The official advisory recommends assuming affected environments may be compromised. That is the right baseline because credential-stealing malware can copy secrets quickly and silently.
Simply uninstalling the package is not enough if secrets were exposed. Teams should rotate credentials first, then rebuild systems and review activity tied to those credentials.
Why package pinning matters
This incident shows why dependency pinning and lockfiles matter. A project that allowed automatic dependency resolution may have pulled the compromised releases soon after they appeared on PyPI.
A lockfile pinned to a known clean version gives teams more control. It prevents sudden upgrades to newly published packages unless the team approves them.
Security teams should also consider cooldown periods for new package releases, especially in production CI/CD environments.
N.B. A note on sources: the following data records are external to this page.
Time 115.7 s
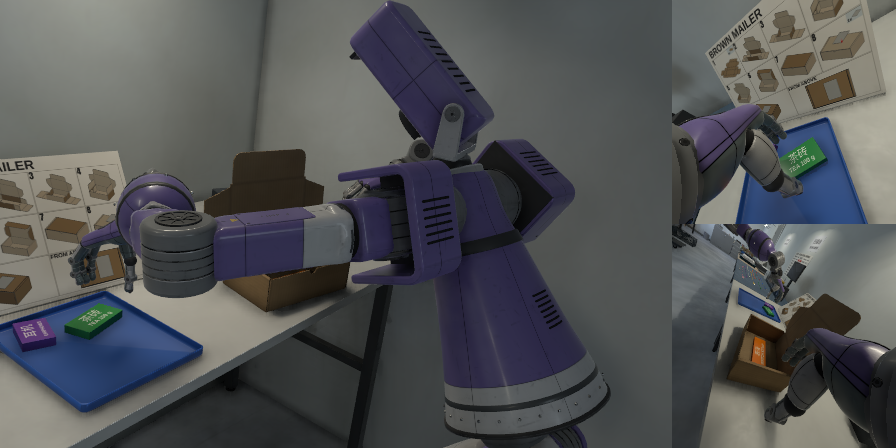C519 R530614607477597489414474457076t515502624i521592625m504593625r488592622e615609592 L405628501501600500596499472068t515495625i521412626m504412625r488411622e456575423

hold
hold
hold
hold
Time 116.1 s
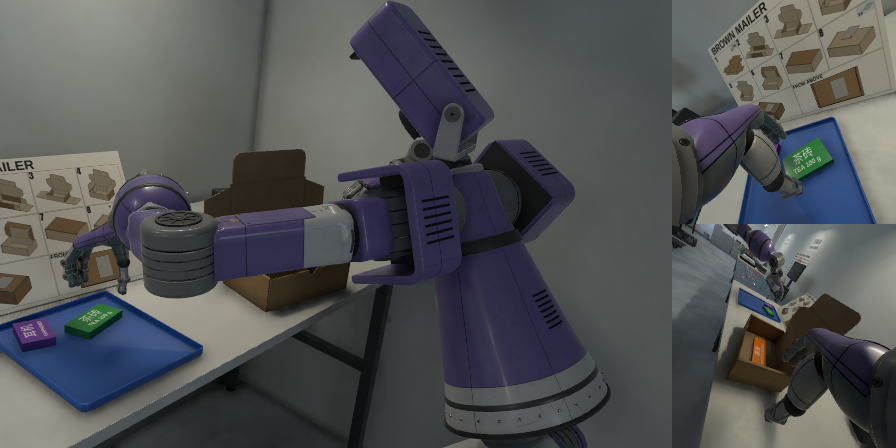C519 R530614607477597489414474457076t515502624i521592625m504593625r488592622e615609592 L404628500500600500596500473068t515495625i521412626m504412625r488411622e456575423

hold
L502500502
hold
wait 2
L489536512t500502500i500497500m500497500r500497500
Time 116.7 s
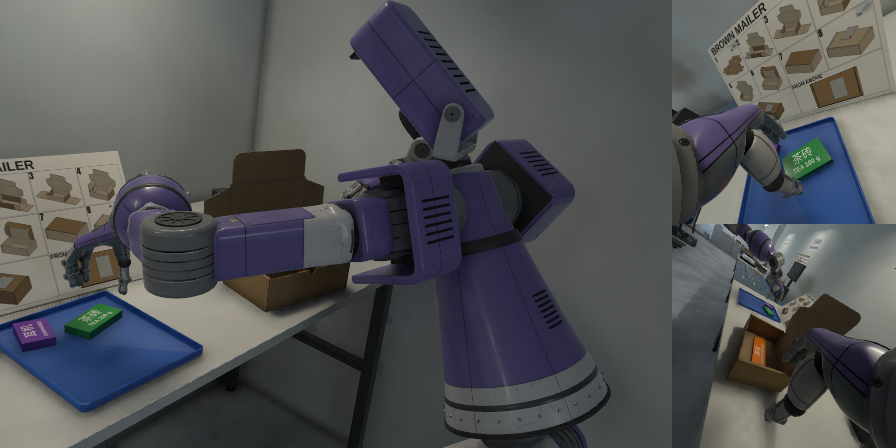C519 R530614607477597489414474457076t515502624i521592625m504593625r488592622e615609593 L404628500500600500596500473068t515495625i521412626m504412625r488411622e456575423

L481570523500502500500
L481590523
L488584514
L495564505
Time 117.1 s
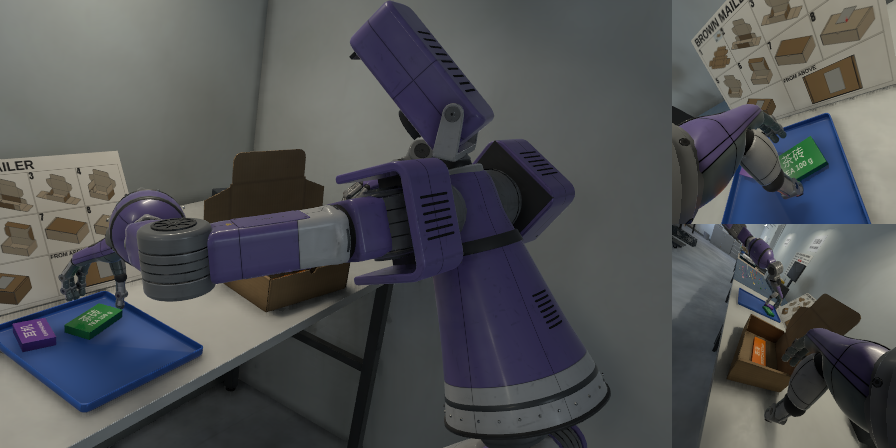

A short delay can give scanners and researchers time to detect malicious releases before they reach build systems.
FAQ
The affected versions are 2.6.2 and 2.6.3.
The recommended safe baseline is 2.6.1, according to the official advisory and security researchers.
Researchers reported that the malicious code executed when the package was imported with import lightning.
It targeted credentials such as GitHub tokens, npm tokens, cloud keys, SSH keys, service account credentials, and secrets stored in environment variables.